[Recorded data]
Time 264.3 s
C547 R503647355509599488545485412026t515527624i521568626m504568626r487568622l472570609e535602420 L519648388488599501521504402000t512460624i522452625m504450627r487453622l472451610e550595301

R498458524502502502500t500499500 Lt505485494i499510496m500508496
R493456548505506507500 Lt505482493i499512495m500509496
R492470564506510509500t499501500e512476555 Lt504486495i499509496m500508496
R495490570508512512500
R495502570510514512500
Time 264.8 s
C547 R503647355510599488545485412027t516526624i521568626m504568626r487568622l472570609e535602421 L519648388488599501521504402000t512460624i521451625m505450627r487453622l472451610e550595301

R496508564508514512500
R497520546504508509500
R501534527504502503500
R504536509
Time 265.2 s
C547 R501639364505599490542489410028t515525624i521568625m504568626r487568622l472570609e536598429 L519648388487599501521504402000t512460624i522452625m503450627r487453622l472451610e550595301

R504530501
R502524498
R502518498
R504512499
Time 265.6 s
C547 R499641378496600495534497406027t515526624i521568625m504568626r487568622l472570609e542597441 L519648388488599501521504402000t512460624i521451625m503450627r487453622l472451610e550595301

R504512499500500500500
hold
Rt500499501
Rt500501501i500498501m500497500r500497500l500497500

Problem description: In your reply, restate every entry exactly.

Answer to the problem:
Time 264.3 s
C547 R503647355509599488545485412026t515527624i521568626m504568626r487568622l472570609e535602420 L519648388488599501521504402000t512460624i522452625m504450627r487453622l472451610e550595301

R498458524502502502500t500499500 Lt505485494i499510496m500508496
R493456548505506507500 Lt505482493i499512495m500509496
R492470564506510509500t499501500e512476555 Lt504486495i499509496m500508496
R495490570508512512500
R495502570510514512500
Time 264.8 s
C547 R503647355510599488545485412027t516526624i521568626m504568626r487568622l472570609e535602421 L519648388488599501521504402000t512460624i521451625m505450627r487453622l472451610e550595301

R496508564508514512500
R497520546504508509500
R501534527504502503500
R504536509
Time 265.2 s
C547 R501639364505599490542489410028t515525624i521568625m504568626r487568622l472570609e536598429 L519648388487599501521504402000t512460624i522452625m503450627r487453622l472451610e550595301

R504530501
R502524498
R502518498
R504512499
Time 265.6 s
C547 R499641378496600495534497406027t515526624i521568625m504568626r487568622l472570609e542597441 L519648388488599501521504402000t512460624i521451625m503450627r487453622l472451610e550595301

R504512499500500500500
hold
Rt500499501
Rt500501501i500498501m500497500r500497500l500497500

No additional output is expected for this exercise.